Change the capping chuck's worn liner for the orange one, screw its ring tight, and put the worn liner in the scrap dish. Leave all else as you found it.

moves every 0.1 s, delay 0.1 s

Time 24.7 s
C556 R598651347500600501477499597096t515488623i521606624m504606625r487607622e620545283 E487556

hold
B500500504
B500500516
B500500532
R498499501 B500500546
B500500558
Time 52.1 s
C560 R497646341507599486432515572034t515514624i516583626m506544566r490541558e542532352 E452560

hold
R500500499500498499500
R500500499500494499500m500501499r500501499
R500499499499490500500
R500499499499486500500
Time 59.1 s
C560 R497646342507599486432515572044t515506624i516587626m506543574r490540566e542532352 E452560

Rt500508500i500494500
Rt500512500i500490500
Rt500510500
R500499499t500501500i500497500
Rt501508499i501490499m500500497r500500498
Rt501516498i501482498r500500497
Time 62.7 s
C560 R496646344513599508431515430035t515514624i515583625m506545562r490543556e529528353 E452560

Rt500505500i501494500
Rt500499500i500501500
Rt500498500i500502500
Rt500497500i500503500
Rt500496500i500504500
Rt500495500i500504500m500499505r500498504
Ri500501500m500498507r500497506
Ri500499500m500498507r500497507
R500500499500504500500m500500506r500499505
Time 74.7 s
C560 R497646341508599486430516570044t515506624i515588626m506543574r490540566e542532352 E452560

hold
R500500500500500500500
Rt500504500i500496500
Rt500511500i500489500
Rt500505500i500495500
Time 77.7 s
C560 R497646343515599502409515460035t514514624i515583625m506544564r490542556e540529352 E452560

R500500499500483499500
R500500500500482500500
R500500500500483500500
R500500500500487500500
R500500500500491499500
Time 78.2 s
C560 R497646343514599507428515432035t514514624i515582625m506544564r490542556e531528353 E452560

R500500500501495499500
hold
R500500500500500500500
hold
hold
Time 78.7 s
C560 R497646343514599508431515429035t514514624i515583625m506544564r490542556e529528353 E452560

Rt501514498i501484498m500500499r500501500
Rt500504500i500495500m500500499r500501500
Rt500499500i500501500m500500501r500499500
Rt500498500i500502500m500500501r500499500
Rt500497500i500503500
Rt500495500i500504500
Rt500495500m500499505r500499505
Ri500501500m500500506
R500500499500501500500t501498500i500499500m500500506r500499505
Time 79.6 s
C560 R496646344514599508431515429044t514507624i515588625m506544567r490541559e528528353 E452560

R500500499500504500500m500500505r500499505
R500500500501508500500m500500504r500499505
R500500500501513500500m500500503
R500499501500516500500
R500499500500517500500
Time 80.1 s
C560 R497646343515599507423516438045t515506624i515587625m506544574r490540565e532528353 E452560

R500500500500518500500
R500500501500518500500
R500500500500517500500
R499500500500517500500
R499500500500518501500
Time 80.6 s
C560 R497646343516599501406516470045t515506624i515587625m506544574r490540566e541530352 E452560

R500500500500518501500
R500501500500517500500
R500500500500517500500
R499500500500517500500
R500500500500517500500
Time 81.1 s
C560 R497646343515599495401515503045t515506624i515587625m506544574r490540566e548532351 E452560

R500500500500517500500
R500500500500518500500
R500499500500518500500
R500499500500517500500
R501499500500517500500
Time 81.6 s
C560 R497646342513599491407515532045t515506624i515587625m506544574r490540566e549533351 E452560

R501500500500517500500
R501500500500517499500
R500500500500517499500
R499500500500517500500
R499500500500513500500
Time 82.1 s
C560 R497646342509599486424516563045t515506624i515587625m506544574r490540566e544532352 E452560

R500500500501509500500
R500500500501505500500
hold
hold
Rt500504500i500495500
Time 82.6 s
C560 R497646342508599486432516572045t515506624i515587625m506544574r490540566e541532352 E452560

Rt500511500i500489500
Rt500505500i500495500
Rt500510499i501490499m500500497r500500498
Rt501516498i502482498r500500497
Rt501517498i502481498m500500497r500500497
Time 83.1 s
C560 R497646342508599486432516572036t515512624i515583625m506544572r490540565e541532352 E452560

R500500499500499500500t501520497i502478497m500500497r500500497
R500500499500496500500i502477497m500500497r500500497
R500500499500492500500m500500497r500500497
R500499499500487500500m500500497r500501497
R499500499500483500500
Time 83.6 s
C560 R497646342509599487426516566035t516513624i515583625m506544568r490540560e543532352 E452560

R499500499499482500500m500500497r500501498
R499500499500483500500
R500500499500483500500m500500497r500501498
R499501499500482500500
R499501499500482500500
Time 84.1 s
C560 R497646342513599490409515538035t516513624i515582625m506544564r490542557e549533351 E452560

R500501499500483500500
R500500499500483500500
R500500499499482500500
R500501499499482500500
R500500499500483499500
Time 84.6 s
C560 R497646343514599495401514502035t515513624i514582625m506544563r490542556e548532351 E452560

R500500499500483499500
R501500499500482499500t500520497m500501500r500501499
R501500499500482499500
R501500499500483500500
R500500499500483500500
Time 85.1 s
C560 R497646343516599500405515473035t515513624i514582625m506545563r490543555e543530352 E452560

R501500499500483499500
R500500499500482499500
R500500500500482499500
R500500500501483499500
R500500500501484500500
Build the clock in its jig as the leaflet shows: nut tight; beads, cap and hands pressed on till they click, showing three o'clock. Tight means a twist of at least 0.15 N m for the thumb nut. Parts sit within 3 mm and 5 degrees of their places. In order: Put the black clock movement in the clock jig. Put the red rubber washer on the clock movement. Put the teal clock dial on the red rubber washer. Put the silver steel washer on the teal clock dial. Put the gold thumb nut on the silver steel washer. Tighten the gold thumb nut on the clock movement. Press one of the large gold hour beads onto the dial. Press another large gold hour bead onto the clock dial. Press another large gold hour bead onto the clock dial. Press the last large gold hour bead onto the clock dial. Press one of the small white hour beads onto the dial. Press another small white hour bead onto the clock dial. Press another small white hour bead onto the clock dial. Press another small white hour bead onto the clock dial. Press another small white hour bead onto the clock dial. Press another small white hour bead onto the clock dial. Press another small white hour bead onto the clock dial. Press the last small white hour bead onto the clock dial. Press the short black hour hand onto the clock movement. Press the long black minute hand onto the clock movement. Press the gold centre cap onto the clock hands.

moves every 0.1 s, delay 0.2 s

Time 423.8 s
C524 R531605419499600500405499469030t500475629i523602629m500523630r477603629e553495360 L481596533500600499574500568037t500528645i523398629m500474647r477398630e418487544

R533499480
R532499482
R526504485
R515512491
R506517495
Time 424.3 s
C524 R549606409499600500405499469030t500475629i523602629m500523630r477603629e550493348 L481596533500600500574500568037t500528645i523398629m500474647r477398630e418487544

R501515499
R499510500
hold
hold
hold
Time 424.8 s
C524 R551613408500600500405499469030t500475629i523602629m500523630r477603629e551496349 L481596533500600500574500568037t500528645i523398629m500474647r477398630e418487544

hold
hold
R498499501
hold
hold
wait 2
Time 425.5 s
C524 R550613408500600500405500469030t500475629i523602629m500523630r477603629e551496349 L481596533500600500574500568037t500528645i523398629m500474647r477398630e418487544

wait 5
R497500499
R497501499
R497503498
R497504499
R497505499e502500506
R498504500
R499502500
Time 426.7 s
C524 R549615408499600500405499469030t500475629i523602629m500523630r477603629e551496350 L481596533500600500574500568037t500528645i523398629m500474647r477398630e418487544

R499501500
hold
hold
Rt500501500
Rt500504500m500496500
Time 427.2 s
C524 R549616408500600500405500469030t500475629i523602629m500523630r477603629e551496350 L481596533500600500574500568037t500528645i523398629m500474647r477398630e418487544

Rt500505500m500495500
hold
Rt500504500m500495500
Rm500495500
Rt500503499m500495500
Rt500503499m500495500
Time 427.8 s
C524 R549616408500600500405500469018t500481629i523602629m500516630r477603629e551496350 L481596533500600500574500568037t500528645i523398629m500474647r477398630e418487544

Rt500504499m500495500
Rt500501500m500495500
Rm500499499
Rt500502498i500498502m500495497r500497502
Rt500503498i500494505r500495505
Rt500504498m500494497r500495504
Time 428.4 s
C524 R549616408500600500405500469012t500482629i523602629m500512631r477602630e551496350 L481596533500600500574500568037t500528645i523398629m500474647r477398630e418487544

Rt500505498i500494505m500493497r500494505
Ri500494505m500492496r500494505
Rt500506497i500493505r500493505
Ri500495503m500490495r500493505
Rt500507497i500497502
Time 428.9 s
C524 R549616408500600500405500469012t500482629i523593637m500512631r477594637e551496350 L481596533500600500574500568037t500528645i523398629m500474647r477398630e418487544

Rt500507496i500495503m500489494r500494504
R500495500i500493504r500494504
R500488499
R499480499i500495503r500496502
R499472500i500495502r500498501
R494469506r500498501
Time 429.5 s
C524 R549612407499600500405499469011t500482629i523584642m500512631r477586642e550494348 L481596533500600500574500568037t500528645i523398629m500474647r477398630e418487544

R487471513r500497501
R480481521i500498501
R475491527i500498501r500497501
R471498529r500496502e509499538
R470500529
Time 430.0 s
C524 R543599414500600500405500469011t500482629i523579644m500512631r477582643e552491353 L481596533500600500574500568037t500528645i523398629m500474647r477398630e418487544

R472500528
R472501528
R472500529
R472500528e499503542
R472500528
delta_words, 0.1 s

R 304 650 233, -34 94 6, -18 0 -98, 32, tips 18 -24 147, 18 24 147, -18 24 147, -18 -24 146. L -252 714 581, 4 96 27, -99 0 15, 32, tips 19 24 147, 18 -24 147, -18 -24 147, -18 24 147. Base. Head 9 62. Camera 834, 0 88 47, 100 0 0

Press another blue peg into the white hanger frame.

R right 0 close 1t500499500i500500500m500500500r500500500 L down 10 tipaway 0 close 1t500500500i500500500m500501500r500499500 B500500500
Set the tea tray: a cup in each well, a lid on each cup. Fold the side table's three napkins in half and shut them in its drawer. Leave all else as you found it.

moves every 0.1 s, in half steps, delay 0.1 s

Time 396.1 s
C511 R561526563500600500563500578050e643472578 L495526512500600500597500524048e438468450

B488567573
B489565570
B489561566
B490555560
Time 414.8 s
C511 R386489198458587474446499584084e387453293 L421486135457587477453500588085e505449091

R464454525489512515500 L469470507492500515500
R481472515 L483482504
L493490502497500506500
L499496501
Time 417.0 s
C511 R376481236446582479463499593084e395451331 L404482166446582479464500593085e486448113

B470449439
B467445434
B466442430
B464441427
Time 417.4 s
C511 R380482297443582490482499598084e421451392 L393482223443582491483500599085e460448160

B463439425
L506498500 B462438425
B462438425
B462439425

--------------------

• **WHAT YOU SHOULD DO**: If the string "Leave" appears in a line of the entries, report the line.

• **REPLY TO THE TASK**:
Change the capping chuck's worn liner for the orange one, screw its ring tight, and put the worn liner in the scrap dish. Leave all else as you found it.
Set the tea tray: a cup in each well, a lid on each cup. Fold the side table's three napkins in half and shut them in its drawer. Leave all else as you found it.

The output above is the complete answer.